Location
- Reigate Road Ewell, Epsom, Surrey, KT17 3DS England

Information
- Type: General Further Education College
- Department for Education URN: 130822 Tables
- Ofsted: Reports
- Principal: Julie Kapsalis
- Gender: Mixed
- Age: 16+
- Enrolment: 2,000 under-19s, 2,500 adults and HE (2018/9)
- Website: https://www.nescot.ac.uk

= North East Surrey College of Technology =

The North East Surrey College Of Technology (NESCOT) is a large further education and higher education college in Epsom and Ewell, Surrey, England that began as Ewell Technical College in the 1950s.

==Facilities==
Nescot has specialist practical facilities including a construction department on site with trade specific workshops for Bricklaying, Plumbing, Carpentry, Electrical Installation and Plastering. Performance and Media have dance studios, recording facilities, dark rooms and a Mac suite. The college also has two theatres, one traditional with tiered seating which was used by Kingswood House School in their production of Peter Pan in February 2016, it was the first time the theatre had ever been used with flying as part of a production and a modern performance space. Other curriculum areas are supported with a beauty salon, onsite nursery, labs, an Animal Care Centre, Student Advice Centre, Learning Resource Centre - and an Osteopathy clinic.

The college sports centre, gym, salon, nursery and playing fields are open to the general public.

==Structure and organisation==
The college is governed by The Nescot Further Education Corporation.

==Academic profile==
As of 2018-2019 the college drew around 5,000 students from the local community, nationally and overseas.

In addition to the traditional further education college subjects, the college offers distance learning, and customised training programmes for businesses.

===Higher education===
The college offers higher education in Animal Care, Osteopathy, Computing, Teaching, and counselling, among others.

===Software training===
The school is recognised as an Apple Authorised Training Centre and holds academy status with Cisco Systems, Microsoft, and Oracle as a specialist training provider.

===Performance===
A 2016 Ofsted inspection assessed the school overall as Grade 2 (good), with Grade 1 (outstanding) in several areas.

==Notable alumni==

- David Bellamy, author, broadcaster, environmental campaigner and botanist
- Frank Hampson cartoonist
- Jaden Ladega, actor
- Anthoni Salim, businessman, investor, and money manager
- Prof.
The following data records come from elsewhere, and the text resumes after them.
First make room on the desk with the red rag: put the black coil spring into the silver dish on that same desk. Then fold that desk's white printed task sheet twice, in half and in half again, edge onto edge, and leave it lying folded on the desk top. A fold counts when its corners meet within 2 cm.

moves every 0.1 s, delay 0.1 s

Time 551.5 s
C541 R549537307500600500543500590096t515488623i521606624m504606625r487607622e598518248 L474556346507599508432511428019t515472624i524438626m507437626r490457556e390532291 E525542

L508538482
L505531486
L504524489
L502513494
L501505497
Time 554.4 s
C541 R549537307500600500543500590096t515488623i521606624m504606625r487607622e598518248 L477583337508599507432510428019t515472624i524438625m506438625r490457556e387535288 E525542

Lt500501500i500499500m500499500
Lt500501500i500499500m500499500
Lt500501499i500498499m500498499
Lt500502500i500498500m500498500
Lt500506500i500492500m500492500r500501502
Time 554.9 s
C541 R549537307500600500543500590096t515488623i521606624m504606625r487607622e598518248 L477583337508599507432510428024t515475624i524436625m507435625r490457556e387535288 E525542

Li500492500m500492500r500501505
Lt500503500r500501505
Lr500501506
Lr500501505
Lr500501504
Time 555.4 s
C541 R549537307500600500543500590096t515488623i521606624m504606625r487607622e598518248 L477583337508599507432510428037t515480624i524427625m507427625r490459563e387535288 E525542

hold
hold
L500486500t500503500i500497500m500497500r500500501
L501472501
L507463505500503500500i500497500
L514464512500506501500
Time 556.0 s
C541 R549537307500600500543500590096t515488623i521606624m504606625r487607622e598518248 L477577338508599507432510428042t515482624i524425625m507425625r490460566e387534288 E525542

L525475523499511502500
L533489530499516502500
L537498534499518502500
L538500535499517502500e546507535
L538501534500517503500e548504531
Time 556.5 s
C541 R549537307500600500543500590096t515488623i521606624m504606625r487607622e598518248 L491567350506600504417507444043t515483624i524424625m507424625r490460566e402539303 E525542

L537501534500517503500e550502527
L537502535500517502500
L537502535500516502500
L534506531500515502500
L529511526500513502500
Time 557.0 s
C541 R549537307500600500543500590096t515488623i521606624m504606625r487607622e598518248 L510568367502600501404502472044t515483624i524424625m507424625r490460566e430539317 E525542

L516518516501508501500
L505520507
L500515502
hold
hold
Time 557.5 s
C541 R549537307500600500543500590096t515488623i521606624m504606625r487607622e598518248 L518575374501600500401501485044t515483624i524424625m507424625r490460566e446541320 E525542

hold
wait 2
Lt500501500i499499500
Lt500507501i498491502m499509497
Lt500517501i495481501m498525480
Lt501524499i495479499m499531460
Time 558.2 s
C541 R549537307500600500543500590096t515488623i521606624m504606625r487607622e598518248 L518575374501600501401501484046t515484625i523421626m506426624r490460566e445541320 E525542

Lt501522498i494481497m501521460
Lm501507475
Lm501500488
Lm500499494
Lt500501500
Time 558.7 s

Peter Saville, psychologist
- Joe Wicks, fitness coach
- Dr. Jane Wilson-Howarth, author
- Jimmy Page, musician

==Honorary Fellows of the College==
- Yvonne Spencer
- Val Neame
- Dee Mathieson, radiotherapy innovator
- Daniel Addo
- Jane Wilson-Howarth
- Paul Nicholson (darts player)

==Staff==
=== Lisa Charles ===
In June 2025, Lisa Charles, a hairdressing lecturer at the college was given the silver award for Further Education Lecturer of the Year by the Pearson National Teaching Awards, due to her innovative approach to teaching and learning. She also volunteers with cancer and dementia patients at the Royal Marsden Hospital in London, while supporting their families and those undergoing chemotherapy. She also works with the homeless. On 28 November 2025, she appeared on the BBC One television magazine and chat show programme The One Show, hosted by Alex Jones and Clara Amfo. She was given the gold award by Matt Allwright. She received congratulatory messages from The Traitors star Stephen Fry and Jools Holland, the latter of whom invited her to a recording of his contemporary music television show Later... with Jools Holland.